Urinary TWEAK as a biomarker of lupus nephritis: a multicenter cohort study

Abstract

Introduction: TNF-like weak inducer of apoptosis (TWEAK) has been implicated as a mediator of chronic inflammatory processes via prolonged activation of the NF-kappaB pathway in several tissues, including the kidney. Evidence for the importance of TWEAK in the pathogenesis of lupus nephritis (LN) has been recently introduced. Thus, TWEAK levels may serve as an indication of LN presence and activity.

Methods: Multicenter cohorts of systemic lupus erythematosus (SLE) patients and controls were recruited for cross-sectional and longitudinal analysis of urinary TWEAK (uTWEAK) and/or serum TWEAK (sTWEAK) levels as potential biomarkers of LN. The performance of TWEAK as a biomarker for nephritis was compared with routinely used laboratory tests in lupus patients, including anti-double stranded DNA antibodies and levels of C3 and C4.

Results: uTWEAK levels were significantly higher in LN patients than in non-LN SLE patients and other disease control groups (P = 0.039). Furthermore, uTWEAK was better at distinguishing between LN and non-LN SLE patients than anti-DNA antibodies and complement levels, while high uTWEAK levels predicted LN in SLE patients with an odds ratio of 7.36 (95% confidence interval = 2.25 to 24.07; P = 0.001). uTWEAK levels peaked during LN flares, and were significantly higher during the flare than at 4 and 6 months prior to or following the flare event. A linear mixed-effects model showed a significant association between uTWEAK levels in SLE patients and their disease activity over time (P = 0.008). sTWEAK levels, however, were not found to correlate with the presence of LN or the degree of nephritis activity.
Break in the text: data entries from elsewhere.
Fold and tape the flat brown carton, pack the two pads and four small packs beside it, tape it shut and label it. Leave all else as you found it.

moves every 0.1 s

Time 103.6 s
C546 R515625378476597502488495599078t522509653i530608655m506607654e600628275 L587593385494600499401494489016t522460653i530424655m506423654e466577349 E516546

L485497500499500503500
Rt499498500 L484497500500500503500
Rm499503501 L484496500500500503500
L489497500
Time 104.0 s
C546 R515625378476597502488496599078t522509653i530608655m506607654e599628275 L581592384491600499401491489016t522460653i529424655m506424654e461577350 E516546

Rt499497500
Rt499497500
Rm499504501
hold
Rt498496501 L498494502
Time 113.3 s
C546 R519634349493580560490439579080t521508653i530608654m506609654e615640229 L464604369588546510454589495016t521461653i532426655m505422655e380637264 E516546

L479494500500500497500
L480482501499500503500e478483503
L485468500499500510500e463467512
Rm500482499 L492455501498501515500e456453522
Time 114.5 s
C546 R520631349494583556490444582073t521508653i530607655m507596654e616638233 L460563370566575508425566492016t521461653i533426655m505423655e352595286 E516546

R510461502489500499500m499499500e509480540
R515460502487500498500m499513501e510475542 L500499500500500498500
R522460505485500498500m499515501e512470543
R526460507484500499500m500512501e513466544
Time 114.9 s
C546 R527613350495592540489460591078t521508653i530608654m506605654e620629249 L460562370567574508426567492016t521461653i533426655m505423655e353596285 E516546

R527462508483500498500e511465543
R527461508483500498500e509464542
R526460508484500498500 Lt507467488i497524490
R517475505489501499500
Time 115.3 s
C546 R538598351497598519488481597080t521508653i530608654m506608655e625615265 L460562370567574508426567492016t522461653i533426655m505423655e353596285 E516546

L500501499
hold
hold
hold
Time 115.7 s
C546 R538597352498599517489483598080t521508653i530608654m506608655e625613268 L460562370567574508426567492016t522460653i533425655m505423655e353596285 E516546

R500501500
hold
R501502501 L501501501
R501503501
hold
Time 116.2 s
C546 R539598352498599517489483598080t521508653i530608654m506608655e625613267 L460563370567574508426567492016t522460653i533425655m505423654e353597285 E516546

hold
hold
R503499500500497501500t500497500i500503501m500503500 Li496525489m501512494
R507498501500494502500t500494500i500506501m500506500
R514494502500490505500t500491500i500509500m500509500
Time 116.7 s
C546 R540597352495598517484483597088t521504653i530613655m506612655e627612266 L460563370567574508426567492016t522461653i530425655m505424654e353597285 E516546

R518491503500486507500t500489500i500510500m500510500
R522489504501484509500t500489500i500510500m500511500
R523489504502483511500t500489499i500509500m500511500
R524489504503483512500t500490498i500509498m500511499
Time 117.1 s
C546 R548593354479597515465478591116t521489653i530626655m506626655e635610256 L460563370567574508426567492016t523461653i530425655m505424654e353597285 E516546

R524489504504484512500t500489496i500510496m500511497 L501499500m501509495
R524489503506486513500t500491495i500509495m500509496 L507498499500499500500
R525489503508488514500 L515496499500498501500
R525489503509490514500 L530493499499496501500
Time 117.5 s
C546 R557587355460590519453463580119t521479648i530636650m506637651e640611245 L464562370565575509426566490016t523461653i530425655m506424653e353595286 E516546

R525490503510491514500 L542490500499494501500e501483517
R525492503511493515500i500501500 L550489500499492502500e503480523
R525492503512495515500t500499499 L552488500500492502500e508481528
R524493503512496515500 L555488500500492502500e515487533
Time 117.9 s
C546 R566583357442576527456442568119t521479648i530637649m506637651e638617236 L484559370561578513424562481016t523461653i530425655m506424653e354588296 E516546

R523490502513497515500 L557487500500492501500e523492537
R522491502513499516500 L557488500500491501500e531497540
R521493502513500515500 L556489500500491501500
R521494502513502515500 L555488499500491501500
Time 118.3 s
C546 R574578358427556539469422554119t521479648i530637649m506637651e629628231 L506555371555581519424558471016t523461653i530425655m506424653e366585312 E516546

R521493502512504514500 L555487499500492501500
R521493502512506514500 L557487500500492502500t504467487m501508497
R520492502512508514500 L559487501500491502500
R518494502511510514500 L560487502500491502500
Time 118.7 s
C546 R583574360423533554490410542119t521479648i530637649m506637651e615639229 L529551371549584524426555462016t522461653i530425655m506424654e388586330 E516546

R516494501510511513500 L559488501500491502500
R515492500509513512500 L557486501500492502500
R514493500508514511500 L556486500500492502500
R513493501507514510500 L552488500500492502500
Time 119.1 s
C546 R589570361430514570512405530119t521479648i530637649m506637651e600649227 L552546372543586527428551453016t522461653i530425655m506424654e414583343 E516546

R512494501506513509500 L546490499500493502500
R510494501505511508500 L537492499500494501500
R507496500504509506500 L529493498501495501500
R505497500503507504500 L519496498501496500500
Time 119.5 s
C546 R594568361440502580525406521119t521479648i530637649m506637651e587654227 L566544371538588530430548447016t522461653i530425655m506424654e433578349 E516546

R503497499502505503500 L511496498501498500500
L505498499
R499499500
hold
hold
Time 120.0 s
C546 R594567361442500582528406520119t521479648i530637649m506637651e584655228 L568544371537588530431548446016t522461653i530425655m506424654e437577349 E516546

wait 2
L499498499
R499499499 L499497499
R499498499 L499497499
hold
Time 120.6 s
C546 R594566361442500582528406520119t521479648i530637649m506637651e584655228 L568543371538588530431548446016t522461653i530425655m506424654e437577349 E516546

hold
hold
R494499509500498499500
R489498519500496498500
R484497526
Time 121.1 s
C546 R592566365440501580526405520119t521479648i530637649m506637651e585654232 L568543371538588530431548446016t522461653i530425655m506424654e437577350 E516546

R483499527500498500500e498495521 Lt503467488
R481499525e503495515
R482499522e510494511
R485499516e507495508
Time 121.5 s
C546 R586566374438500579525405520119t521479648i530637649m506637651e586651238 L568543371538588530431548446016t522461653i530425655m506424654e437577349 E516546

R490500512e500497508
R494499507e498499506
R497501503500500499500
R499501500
Conclusions: High uTWEAK levels are indicative of LN, as opposed to non-LN SLE and other healthy and disease control populations, and reflect renal disease activity in longitudinal follow-up. Thus, our study further supports a role for TWEAK in the pathogenesis of LN, and provides strong evidence for uTWEAK as a candidate clinical biomarker for LN.

Figure 1

Systemic lupus erythematosus patients with lupus nephritis have high urinary TWEAK. A multigroup comparison between urinary TNF-like weak inducer of apoptosis (uTWEAK) levels of 30 patients with biopsy-proven lupus nephritis (LN), 49 systemic lupus erythematosus (SLE) patients without LN, 28 healthy individuals, 79 rheumatoid arthritis (RA) patients, 25 osteoarthritis (OA) patients and 31 renal controls (P = 0.039). *P < 0.05 in two-group post-hoc comparisons with LN. Graphs represent median levels with the interquartile range.

Figure 2

High urinary TWEAK is characteristic of lupus nephritis in systemic lupus erythematosus patients. (a) Thirty lupus nephritis (LN) patients have significantly higher urinary TNF-like weak inducer of apoptosis (uTWEAK) levels (corrected to creatinine) than 49 systemic lupus erythematosus (SLE) patients without LN (P < 0.001). (b) uTWEAK levels of 78 SLE patients (both LN patients and non-LN patients) correlate significantly with renal Systemic Lupus Erythematosus Disease Activity Index (rSLEDAI) scores (r = 0.388, P = 0.047). (c) Nonparametric receiver operating characteristic (ROC) curve for uTWEAK and the presence of LN in SLE patients; area under the curve = 0.724. (d) uTWEAK levels in 30 patients with biopsy-proven LN versus 11 SLE patients with a clinical diagnosis of LN not confirmed by renal biopsy (P = 0.941). Graphs represent median levels with the interquartile range. **P < 0.01.

Figure 3

Urinary TWEAK levels at different timepoints relative to a lupus nephritis flare. Urinary TNF-like weak inducer of apoptosis (uTWEAK) levels of 13 lupus nephritis (LN) patients followed in the Ohio SLE Study cohort, taken 6, 4 and 2 months before and after a LN flare, including at the time of the flare itself (timepoint 0). Graph represents least-squares (LS) means with standard error. *P < 0.05 compared with uTWEAK level at flare.